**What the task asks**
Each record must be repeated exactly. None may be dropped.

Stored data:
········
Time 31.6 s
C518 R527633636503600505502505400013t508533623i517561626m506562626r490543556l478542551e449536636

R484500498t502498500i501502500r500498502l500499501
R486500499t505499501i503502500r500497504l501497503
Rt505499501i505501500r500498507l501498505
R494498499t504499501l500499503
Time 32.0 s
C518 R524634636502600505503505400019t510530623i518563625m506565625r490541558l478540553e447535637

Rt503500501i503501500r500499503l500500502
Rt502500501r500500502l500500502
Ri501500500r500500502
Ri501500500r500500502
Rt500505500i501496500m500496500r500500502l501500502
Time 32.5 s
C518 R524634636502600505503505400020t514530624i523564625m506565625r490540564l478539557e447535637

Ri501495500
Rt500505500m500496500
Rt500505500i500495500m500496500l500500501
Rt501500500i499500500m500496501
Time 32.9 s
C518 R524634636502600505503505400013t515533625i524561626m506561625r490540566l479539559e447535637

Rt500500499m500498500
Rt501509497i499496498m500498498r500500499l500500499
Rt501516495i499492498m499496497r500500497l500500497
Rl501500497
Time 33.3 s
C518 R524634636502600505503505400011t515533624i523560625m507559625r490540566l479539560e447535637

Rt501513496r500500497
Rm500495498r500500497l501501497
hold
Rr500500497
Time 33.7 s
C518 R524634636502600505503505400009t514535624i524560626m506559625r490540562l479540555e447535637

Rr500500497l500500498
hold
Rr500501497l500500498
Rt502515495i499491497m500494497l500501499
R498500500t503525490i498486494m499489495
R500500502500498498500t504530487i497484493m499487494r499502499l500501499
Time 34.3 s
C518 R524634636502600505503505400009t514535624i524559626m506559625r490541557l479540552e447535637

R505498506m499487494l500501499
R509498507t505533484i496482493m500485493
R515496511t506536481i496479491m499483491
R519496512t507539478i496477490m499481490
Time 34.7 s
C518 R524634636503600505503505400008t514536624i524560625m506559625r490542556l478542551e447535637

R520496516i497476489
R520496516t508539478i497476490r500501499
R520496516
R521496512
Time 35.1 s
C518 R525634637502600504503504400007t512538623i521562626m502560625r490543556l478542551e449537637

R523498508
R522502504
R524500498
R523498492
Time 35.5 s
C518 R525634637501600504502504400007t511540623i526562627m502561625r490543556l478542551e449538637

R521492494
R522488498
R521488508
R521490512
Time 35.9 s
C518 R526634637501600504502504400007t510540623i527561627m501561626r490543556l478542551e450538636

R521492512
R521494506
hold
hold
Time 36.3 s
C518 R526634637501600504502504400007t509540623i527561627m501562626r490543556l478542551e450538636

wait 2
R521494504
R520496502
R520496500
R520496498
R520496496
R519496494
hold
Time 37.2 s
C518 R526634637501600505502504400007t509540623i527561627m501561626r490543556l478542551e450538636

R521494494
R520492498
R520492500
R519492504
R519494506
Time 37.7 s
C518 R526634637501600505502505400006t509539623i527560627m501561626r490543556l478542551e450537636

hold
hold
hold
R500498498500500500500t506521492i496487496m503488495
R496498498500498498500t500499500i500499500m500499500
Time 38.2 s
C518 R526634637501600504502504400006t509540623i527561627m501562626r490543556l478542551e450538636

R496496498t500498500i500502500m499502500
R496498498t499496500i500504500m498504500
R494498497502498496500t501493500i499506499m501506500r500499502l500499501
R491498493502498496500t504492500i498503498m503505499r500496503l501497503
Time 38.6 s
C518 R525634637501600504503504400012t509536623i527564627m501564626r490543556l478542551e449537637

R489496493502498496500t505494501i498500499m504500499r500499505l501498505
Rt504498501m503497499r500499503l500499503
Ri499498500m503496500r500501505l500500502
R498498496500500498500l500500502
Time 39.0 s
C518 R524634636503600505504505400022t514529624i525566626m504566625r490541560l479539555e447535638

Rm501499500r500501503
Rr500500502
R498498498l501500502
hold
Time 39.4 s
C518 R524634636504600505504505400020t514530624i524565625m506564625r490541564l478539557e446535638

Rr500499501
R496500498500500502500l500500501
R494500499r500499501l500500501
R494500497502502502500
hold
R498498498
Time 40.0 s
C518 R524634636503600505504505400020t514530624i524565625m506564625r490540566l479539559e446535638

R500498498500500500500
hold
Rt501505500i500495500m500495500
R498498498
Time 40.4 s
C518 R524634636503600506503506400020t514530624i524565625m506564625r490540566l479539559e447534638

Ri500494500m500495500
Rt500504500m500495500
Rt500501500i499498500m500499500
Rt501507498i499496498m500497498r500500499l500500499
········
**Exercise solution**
Time 31.6 s
C518 R527633636503600505502505400013t508533623i517561626m506562626r490543556l478542551e449536636

R484500498t502498500i501502500r500498502l500499501
R486500499t505499501i503502500r500497504l501497503
Rt505499501i505501500r500498507l501498505
R494498499t504499501l500499503
Time 32.0 s
C518 R524634636502600505503505400019t510530623i518563625m506565625r490541558l478540553e447535637

Rt503500501i503501500r500499503l500500502
Rt502500501r500500502l500500502
Ri501500500r500500502
Ri501500500r500500502
Rt500505500i501496500m500496500r500500502l501500502
Time 32.5 s
C518 R524634636502600505503505400020t514530624i523564625m506565625r490540564l478539557e447535637

Ri501495500
Rt500505500m500496500
Rt500505500i500495500m500496500l500500501
Rt501500500i499500500m500496501
Time 32.9 s
C518 R524634636502600505503505400013t515533625i524561626m506561625r490540566l479539559e447535637

Rt500500499m500498500
Rt501509497i499496498m500498498r500500499l500500499
Rt501516495i499492498m499496497r500500497l500500497
Rl501500497
Time 33.3 s
C518 R524634636502600505503505400011t515533624i523560625m507559625r490540566l479539560e447535637

Rt501513496r500500497
Rm500495498r500500497l501501497
hold
Rr500500497
Time 33.7 s
C518 R524634636502600505503505400009t514535624i524560626m506559625r490540562l479540555e447535637

Rr500500497l500500498
hold
Rr500501497l500500498
Rt502515495i499491497m500494497l500501499
R498500500t503525490i498486494m499489495
R500500502500498498500t504530487i497484493m499487494r499502499l500501499
Time 34.3 s
C518 R524634636502600505503505400009t514535624i524559626m506559625r490541557l479540552e447535637

R505498506m499487494l500501499
R509498507t505533484i496482493m500485493
R515496511t506536481i496479491m499483491
R519496512t507539478i496477490m499481490
Time 34.7 s
C518 R524634636503600505503505400008t514536624i524560625m506559625r490542556l478542551e447535637

R520496516i497476489
R520496516t508539478i497476490r500501499
R520496516
R521496512
Time 35.1 s
C518 R525634637502600504503504400007t512538623i521562626m502560625r490543556l478542551e449537637

R523498508
R522502504
R524500498
R523498492
Time 35.5 s
C518 R525634637501600504502504400007t511540623i526562627m502561625r490543556l478542551e449538637

R521492494
R522488498
R521488508
R521490512
Time 35.9 s
C518 R526634637501600504502504400007t510540623i527561627m501561626r490543556l478542551e450538636

R521492512
R521494506
hold
hold
Time 36.3 s
C518 R526634637501600504502504400007t509540623i527561627m501562626r490543556l478542551e450538636

wait 2
R521494504
R520496502
R520496500
R520496498
R520496496
R519496494
hold
Time 37.2 s
C518 R526634637501600505502504400007t509540623i527561627m501561626r490543556l478542551e450538636

R521494494
R520492498
R520492500
R519492504
R519494506
Time 37.7 s
C518 R526634637501600505502505400006t509539623i527560627m501561626r490543556l478542551e450537636

hold
hold
hold
R500498498500500500500t506521492i496487496m503488495
R496498498500498498500t500499500i500499500m500499500
Time 38.2 s
C518 R526634637501600504502504400006t509540623i527561627m501562626r490543556l478542551e450538636

R496496498t500498500i500502500m499502500
R496498498t499496500i500504500m498504500
R494498497502498496500t501493500i499506499m501506500r500499502l500499501
R491498493502498496500t504492500i498503498m503505499r500496503l501497503
Time 38.6 s
C518 R525634637501600504503504400012t509536623i527564627m501564626r490543556l478542551e449537637

R489496493502498496500t505494501i498500499m504500499r500499505l501498505
Rt504498501m503497499r500499503l500499503
Ri499498500m503496500r500501505l500500502
R498498496500500498500l500500502
Time 39.0 s
C518 R524634636503600505504505400022t514529624i525566626m504566625r490541560l479539555e447535638

Rm501499500r500501503
Rr500500502
R498498498l501500502
hold
Time 39.4 s
C518 R524634636504600505504505400020t514530624i524565625m506564625r490541564l478539557e446535638

Rr500499501
R496500498500500502500l500500501
R494500499r500499501l500500501
R494500497502502502500
hold
R498498498
Time 40.0 s
C518 R524634636503600505504505400020t514530624i524565625m506564625r490540566l479539559e446535638

R500498498500500500500
hold
Rt501505500i500495500m500495500
R498498498
Time 40.4 s
C518 R524634636503600506503506400020t514530624i524565625m506564625r490540566l479539559e447534638

Ri500494500m500495500
Rt500504500m500495500
Rt500501500i499498500m500499500
Rt501507498i499496498m500497498r500500499l500500499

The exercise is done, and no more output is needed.